Oliver Wolcott (December 1, 1726 - December 1, 1797), was a signer of the United States Declaration of Independence as a representative of Connecticut.

Oliver Wolcott was born in Windsor, Connecticut, the youngest of fourteen children of the Royal Governor Roger Wolcott[?]. He attended Yale College, graduating in 1747. Governor DeWitt Clinton of New York commissioned him to raise a militia to fight in the French and Indian War, and he served the King as Captain in this militia on the northern frontier.

At the end of the war, Wolcott studied medicine, then was appointed sheriff of the newly created Litchfield County, Connecticut, serving from about 1751 to 1771. He then rejoined the Militia and participated in the Revolutionary War as Brigadier General of the Connecticut forces under the command of the Continental Army.

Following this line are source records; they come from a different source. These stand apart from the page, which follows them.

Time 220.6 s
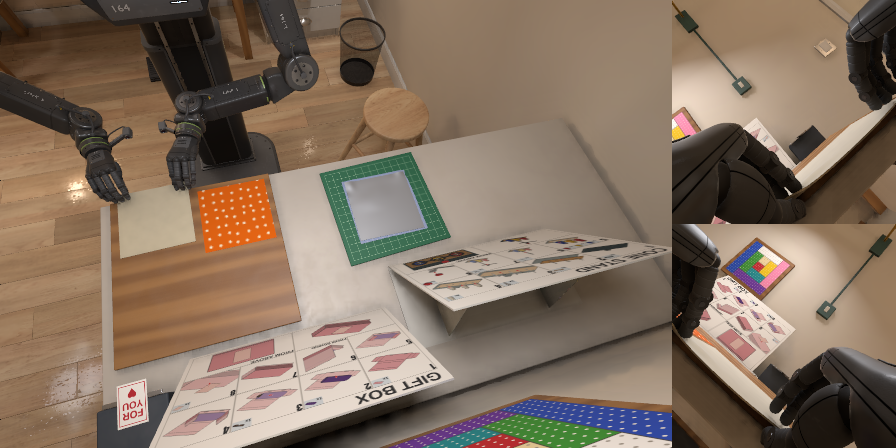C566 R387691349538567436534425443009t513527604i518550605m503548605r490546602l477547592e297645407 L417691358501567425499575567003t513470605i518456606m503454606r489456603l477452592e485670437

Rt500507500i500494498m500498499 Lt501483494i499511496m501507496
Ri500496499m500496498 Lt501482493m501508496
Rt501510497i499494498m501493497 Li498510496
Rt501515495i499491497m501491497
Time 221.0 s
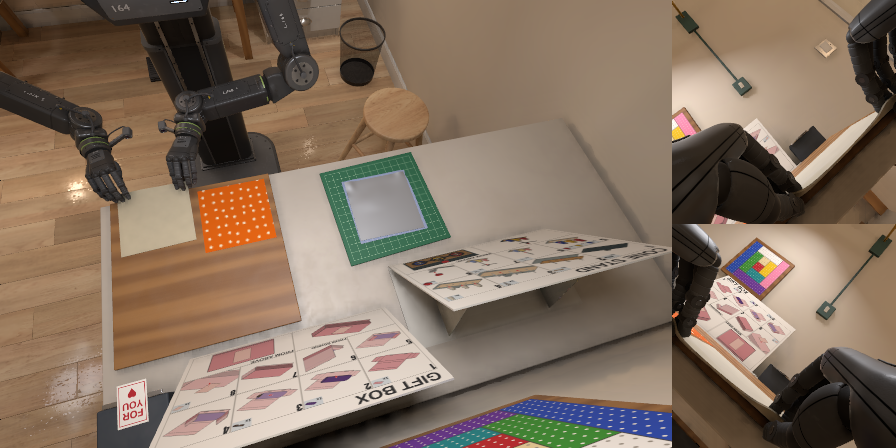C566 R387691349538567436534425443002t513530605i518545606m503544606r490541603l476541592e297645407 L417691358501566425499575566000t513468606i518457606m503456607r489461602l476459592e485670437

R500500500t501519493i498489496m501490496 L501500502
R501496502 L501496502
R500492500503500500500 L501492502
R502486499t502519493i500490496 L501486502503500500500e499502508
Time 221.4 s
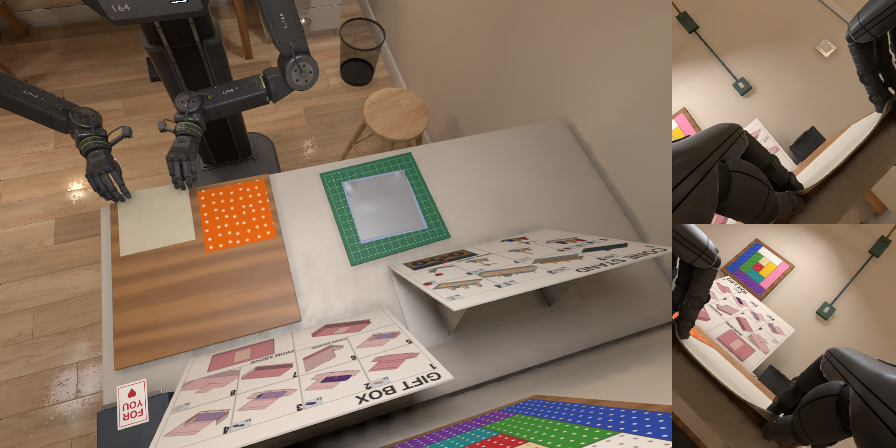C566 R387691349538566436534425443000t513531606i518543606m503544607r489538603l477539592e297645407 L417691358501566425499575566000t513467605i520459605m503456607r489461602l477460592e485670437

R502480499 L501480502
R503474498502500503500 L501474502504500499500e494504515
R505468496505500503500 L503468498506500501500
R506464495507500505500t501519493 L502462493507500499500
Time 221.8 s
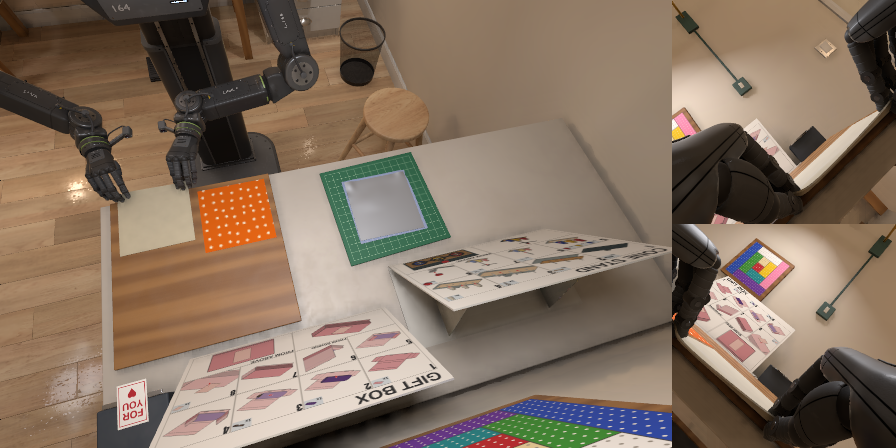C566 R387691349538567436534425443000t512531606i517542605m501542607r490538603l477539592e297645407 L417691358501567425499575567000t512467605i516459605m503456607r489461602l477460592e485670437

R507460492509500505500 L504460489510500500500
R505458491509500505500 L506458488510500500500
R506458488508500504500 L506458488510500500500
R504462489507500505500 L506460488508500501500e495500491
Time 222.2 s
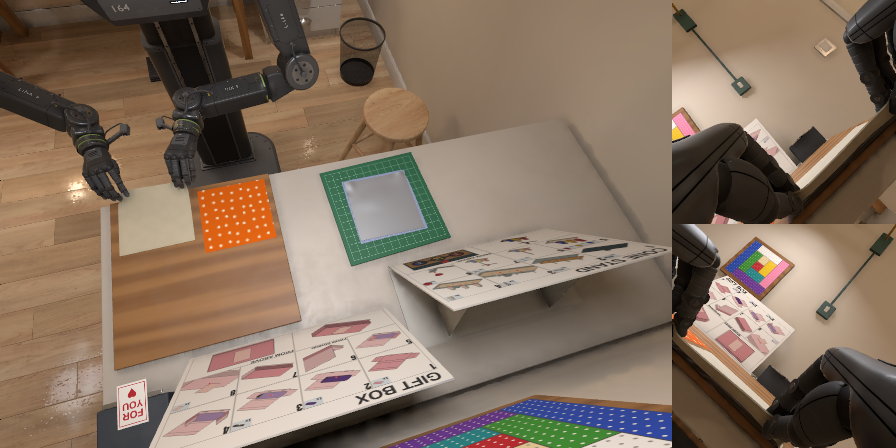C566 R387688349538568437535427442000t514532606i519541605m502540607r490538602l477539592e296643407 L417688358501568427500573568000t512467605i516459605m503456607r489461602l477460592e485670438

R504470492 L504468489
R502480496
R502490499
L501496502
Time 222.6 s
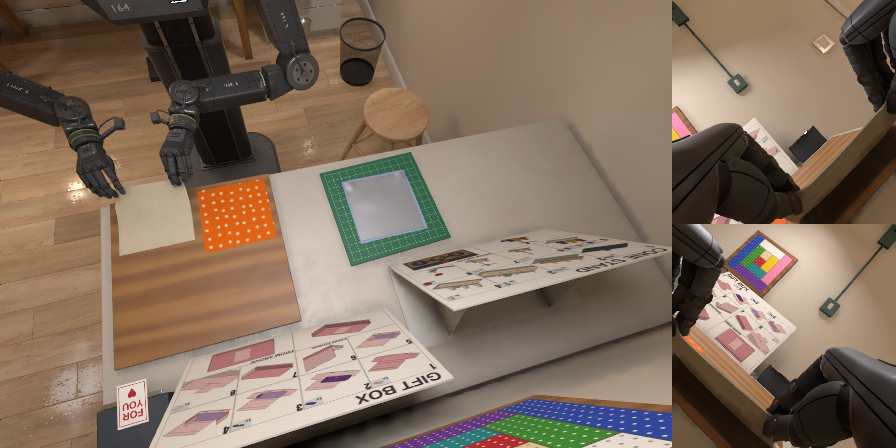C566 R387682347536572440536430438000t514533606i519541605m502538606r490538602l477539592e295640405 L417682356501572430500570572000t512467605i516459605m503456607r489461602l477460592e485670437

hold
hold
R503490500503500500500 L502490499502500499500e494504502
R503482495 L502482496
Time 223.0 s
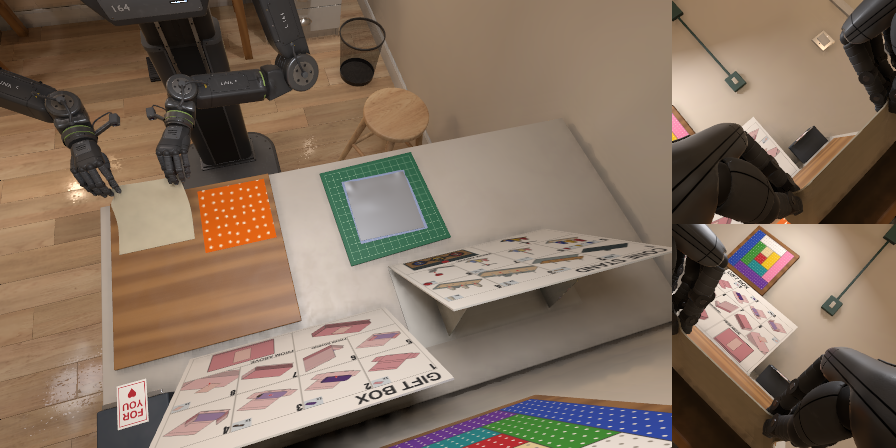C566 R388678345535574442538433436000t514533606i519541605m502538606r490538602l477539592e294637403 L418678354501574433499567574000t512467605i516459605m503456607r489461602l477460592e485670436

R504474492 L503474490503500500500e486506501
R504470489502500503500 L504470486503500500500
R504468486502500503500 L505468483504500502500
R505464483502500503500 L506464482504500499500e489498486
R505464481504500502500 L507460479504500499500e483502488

The Continental Congress appointed him Commissioner of Indian Affairs, and he was elected to the Congress in 1775. He became seriously ill in 1776 and did not sign the Declaration of Independence until some time later. He was engaged in military affairs between 1776-8, and served again in Congress from 1778-1784.

He served again as an Indian Commissioner, and was elected Lieutenant Governor of Connecticut in 1786, assuming the Governorship on the death of Samuel Huntington in 1796, and was reelected to the position, dying in office at the age of seventy-one.